Most in-house code is crap.

[the_af]

> In-house development

... keeps resulting in shit code, too! There's no evidence standards of quality are rising. In my own extremely limited view of in-house software -- i.e. my own professional experience -- code quality is crap, standard quality practices are very low and actually worse than in FOSS projects (I've seen someone mention more than once that "this crap PR simply wouldn't fly if this were an open source project, it's so bad nobody would want to review it!"), absolutely dumb bugs keep hitting production, and people think of automated testing as "that thing we don't want to do".

In-house code is just code you don't know is garbage because you cannot look at the code.

[moksly]

I didn’t say in-house code was good, but it does keep you from being exploited by things like what recently happened with NPM.

Companies genuinely don’t care about the software they use, as long as it works and isn’t hacked. This is especially true in non-tech enterprise. At my former place they still had hundreds of ASP Webforms with custom in-house ASP libraries that were utter shit, but they worked.

What I’m postulating is that this is the alternative to the current status que.

I’d personally love for NPM to review their packages, or for a big player like Microsoft to step in and make a more limited platform with reviews, but I just don’t think anyone is going to be willing to pay for it.

[the_af]

> At my former place they still had hundreds of ASP Webforms with custom in-house ASP libraries that were utter shit, but they worked.

But the same is true of open source. I thought you wanted non-shit software.

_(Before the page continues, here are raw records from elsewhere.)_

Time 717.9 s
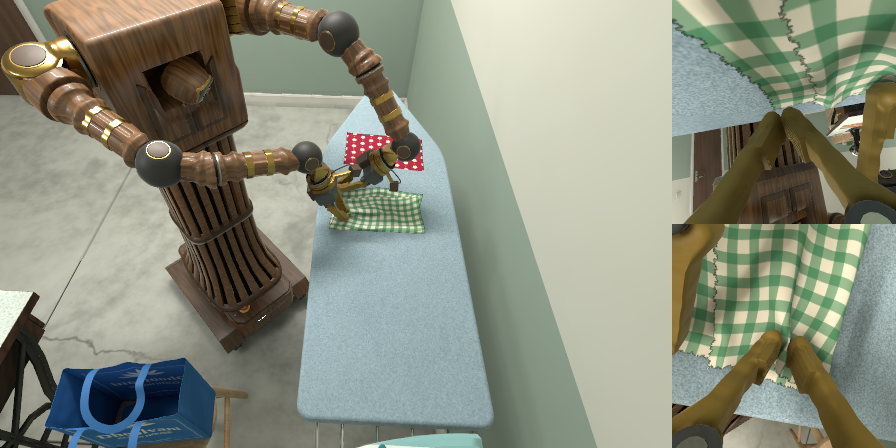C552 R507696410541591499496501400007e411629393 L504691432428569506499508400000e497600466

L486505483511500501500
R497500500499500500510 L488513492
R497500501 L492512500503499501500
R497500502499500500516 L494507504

In-house software is easily exploitable and full of security bugs as well.

[moksly]

I think I’m too senior to believe in non-shit software.

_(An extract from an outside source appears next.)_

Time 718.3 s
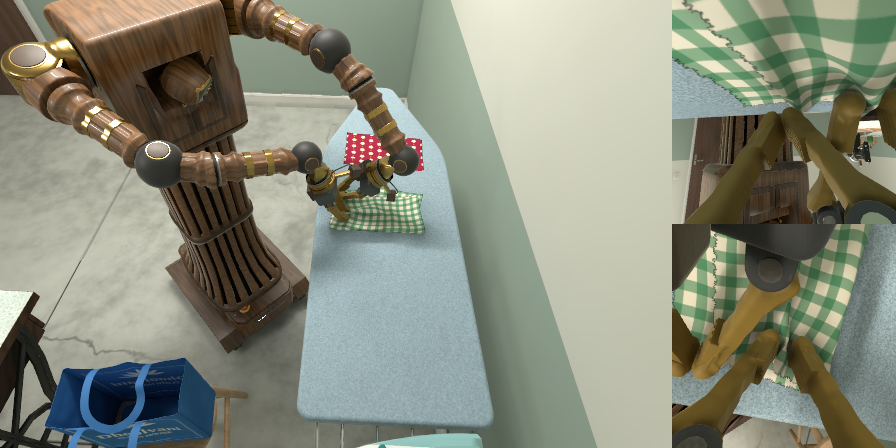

I work in non tech enterprise. You’d think that things like the ransomware scandals, GDPR, the increased risk-awareness would have improved the business processes or management awareness or all the things are “corporate digital maturity” but the pressure to get things done fast with minimal resources has frankly never been higher.

In that environment we’re always going to have shit-software. If anything I agree with you, which is why I said that I thought that the current status quo was the best ever.

[moksly]

I didn’t say in-house code was good, but it does keep you from being exploited by things like what recently happened with NPM.

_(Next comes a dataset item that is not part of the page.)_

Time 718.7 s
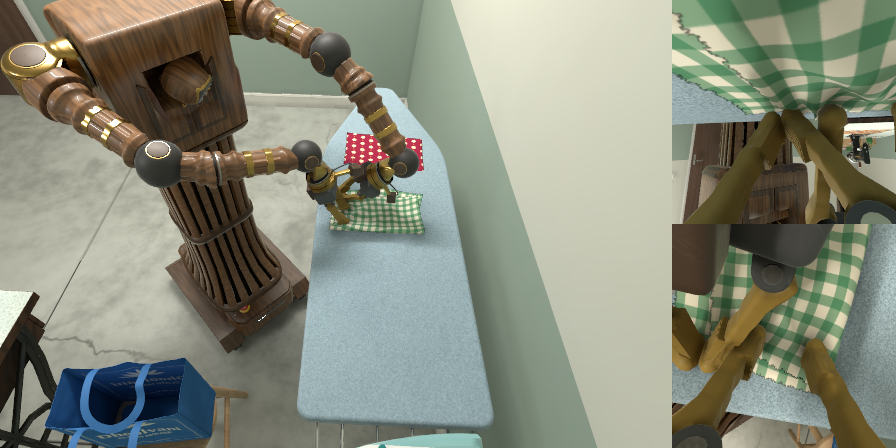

Companies genuinely don’t care about the software they use, as long as it works and isn’t hacked. This is especially true in non-tech enterprise.

At my former place they still had hundreds of ASP Webforms with custom in-house ASP libraries that were utter shit, but they worked.

[watwut]

The industry is nor moving towards multiple rounds of code review. Nor towards in house development nor away from using open source.

[creamytaco]

Every engineering-driven fintech company I know of (having myself worked there or having friends who work there) is doubling down on every single one of the processes I mentioned.

[geodel]

Yeah, and that is about 0.1% of total amount of software assembled and deployed in the world. It is like saying all my friends drink Evian water so that's the way we handle clean drinking water shortage in the world.